Show me where in the Constitution agents of local or state governments are empowered to arbitrarily and capriciously suspend Americans' attempts to make a living, exercise their religious faiths, and peaceably assemble in protest of their governments' abridgments of their freedoms. Show me where in the Constitution expansive exceptions to Americans' free speech are carved out that authorize tech companies with monopoly power over the digital town square to censor free debate over the scientific efficacy of pandemic lockdowns or the overwhelming evidence of voting irregularities in the presidential election or even the mere promotion of conservative points of view. Show me where in the Constitution Dr. Fauci is entitled to declare what freedoms Americans may still possess, where Andrew Weissmann is elevated to Lord High Inquisitor in charge of persecuting political allies of the elected president, or where Michigan attorney general Dana Nessel is charged with hunting down lawyers who challenge election fraud. Where does the Constitution give the state of California veto power over the enforcement of federal immigration laws, while giving Arizona no means of protecting the sovereignty of its own borders? Where does the Constitution declare that Black Lives Matter and Antifa are exempt from criminal laws and pandemic lockdowns but that Americans with ideas at odds with Hollywood or academe should be targeted and harassed? How is it possible for elected representatives to enter office by taking oaths to support and defend the Constitution of the United States while they simultaneously declare their intentions to deprive Americans of their Second Amendment right to possess firearms, their First Amendment rights to worship and speak as they choose, and their Fourteenth Amendment right to receive equal protection under the law? And where does the Constitution insist that the results of a patently fraudulent election must be respected simply because no court in the land will consent to hearing the merits of disputes too numerous to ignore?
If we are to believe 2020's rendering of the Constitution of the United States of America, it is the weakest guarantor of individual freedom one could imagine. It becomes inoperative during times of public illness, is highly dependent on the viewpoints of individual Americans, and goes completely silent when the American people elect a president whom the residents of D.C. cannot abide. If the Constitution's powers are truly so feeble and supine, then there is no question that we are governed solely by the whims of men and women unconstrained by the rule of law. If the Constitution's protections for each American's individual rights can be suspended every time a government bureaucrat declares an emergency, then we have no protections at all. We have simply entered the "Age of Emergencies."

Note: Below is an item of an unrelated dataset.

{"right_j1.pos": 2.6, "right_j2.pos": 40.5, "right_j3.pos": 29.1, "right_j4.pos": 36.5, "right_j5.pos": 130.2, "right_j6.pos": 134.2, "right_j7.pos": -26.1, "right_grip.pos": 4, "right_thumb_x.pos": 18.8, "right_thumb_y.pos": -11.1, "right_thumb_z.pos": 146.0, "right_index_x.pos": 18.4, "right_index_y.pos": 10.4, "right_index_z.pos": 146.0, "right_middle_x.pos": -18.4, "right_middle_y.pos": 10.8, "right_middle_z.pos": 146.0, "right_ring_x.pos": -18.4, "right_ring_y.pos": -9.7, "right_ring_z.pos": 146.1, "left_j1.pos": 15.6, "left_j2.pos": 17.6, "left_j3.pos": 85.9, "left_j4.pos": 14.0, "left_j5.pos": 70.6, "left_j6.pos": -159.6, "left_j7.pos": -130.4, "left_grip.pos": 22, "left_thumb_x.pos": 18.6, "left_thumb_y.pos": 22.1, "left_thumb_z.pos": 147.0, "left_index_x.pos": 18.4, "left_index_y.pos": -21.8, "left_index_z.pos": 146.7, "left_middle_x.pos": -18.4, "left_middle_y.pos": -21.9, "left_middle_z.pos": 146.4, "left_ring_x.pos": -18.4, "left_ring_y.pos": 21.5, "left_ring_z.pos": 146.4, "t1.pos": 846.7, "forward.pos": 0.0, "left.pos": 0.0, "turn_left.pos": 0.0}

It was once common knowledge in this country that all forms of government, no matter how well intended, are inherently corrupt. This was considered an elementary-school history lesson. The Founding Fathers were unanimous in this sentiment. The Constitution, the Declaration of Independence, the Federalist Papers, and any of the private correspondence between the signers and ratifiers of those important documents all proceed from a fundamental truism: government cannot be trusted. It is, at best, a necessary nuisance in order to constrain the worst impulses of men and, at worst, the greatest threat to an individual's natural liberties.
That this important historical lesson has been all but deleted from modern curricula that now extol the merits of bigger and bigger government capable of manipulating each human detail, from the biological sex listed on a birth certificate to the global management of hydrocarbon energy, is a tragedy that will continue to produce harm until the lesson is painfully learned again.
But the lesson will most definitely be learned, if not through meditative reflection, then through hard experience. A man will ignore his government's trespasses, just as he will ignore minor aches and pains. But when hardship becomes too great, when the body begins to fail, he will flail about and do everything left in his weakened state to keep free and breathing.
The question for Americans as they enter the new year is whether the hardships they've endured in 2020 are still manageable or whether those hardships have metastasized into something requiring them to act. We shall see.
Image from Pixabay.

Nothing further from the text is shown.